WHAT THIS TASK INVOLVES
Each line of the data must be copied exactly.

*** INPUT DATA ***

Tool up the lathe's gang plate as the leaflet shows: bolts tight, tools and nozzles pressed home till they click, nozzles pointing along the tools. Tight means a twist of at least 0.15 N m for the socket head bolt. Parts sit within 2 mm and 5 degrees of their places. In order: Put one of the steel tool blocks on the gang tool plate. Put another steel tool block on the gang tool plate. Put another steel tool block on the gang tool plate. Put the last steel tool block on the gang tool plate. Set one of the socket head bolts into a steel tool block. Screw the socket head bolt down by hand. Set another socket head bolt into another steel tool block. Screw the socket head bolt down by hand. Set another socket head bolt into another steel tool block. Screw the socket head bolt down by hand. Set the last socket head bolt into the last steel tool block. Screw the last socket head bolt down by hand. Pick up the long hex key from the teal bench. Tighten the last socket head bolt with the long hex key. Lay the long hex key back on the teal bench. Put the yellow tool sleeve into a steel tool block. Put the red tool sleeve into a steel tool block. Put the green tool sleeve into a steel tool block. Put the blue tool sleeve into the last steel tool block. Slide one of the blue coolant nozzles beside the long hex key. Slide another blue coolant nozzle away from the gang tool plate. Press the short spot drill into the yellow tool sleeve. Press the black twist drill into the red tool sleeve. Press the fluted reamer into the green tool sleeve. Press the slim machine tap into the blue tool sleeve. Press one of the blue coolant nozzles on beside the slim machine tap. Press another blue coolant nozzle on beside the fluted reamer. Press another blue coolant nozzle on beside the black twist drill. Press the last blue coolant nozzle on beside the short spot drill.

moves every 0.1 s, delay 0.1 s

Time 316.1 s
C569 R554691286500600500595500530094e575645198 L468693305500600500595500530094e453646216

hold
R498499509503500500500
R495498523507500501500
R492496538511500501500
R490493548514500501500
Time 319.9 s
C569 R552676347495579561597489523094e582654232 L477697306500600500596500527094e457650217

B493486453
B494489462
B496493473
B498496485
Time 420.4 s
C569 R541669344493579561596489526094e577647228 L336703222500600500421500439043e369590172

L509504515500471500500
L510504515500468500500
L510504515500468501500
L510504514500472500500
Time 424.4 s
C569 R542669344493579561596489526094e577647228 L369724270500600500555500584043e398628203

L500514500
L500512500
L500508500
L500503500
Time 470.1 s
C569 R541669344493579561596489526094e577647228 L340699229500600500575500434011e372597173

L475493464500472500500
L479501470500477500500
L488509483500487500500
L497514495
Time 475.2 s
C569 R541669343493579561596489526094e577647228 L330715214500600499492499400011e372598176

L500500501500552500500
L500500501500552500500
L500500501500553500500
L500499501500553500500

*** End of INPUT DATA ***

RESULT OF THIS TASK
Tool up the lathe's gang plate as the leaflet shows: bolts tight, tools and nozzles pressed home till they click, nozzles pointing along the tools. Tight means a twist of at least 0.15 N m for the socket head bolt. Parts sit within 2 mm and 5 degrees of their places. In order: Put one of the steel tool blocks on the gang tool plate. Put another steel tool block on the gang tool plate. Put another steel tool block on the gang tool plate. Put the last steel tool block on the gang tool plate. Set one of the socket head bolts into a steel tool block. Screw the socket head bolt down by hand. Set another socket head bolt into another steel tool block. Screw the socket head bolt down by hand. Set another socket head bolt into another steel tool block. Screw the socket head bolt down by hand. Set the last socket head bolt into the last steel tool block. Screw the last socket head bolt down by hand. Pick up the long hex key from the teal bench. Tighten the last socket head bolt with the long hex key. Lay the long hex key back on the teal bench. Put the yellow tool sleeve into a steel tool block. Put the red tool sleeve into a steel tool block. Put the green tool sleeve into a steel tool block. Put the blue tool sleeve into the last steel tool block. Slide one of the blue coolant nozzles beside the long hex key. Slide another blue coolant nozzle away from the gang tool plate. Press the short spot drill into the yellow tool sleeve. Press the black twist drill into the red tool sleeve. Press the fluted reamer into the green tool sleeve. Press the slim machine tap into the blue tool sleeve. Press one of the blue coolant nozzles on beside the slim machine tap. Press another blue coolant nozzle on beside the fluted reamer. Press another blue coolant nozzle on beside the black twist drill. Press the last blue coolant nozzle on beside the short spot drill.

moves every 0.1 s, delay 0.1 s

Time 316.1 s
C569 R554691286500600500595500530094e575645198 L468693305500600500595500530094e453646216

hold
R498499509503500500500
R495498523507500501500
R492496538511500501500
R490493548514500501500
Time 319.9 s
C569 R552676347495579561597489523094e582654232 L477697306500600500596500527094e457650217

B493486453
B494489462
B496493473
B498496485
Time 420.4 s
C569 R541669344493579561596489526094e577647228 L336703222500600500421500439043e369590172

L509504515500471500500
L510504515500468500500
L510504515500468501500
L510504514500472500500
Time 424.4 s
C569 R542669344493579561596489526094e577647228 L369724270500600500555500584043e398628203

L500514500
L500512500
L500508500
L500503500
Time 470.1 s
C569 R541669344493579561596489526094e577647228 L340699229500600500575500434011e372597173

L475493464500472500500
L479501470500477500500
L488509483500487500500
L497514495
Time 475.2 s
C569 R541669343493579561596489526094e577647228 L330715214500600499492499400011e372598176

L500500501500552500500
L500500501500552500500
L500500501500553500500
L500499501500553500500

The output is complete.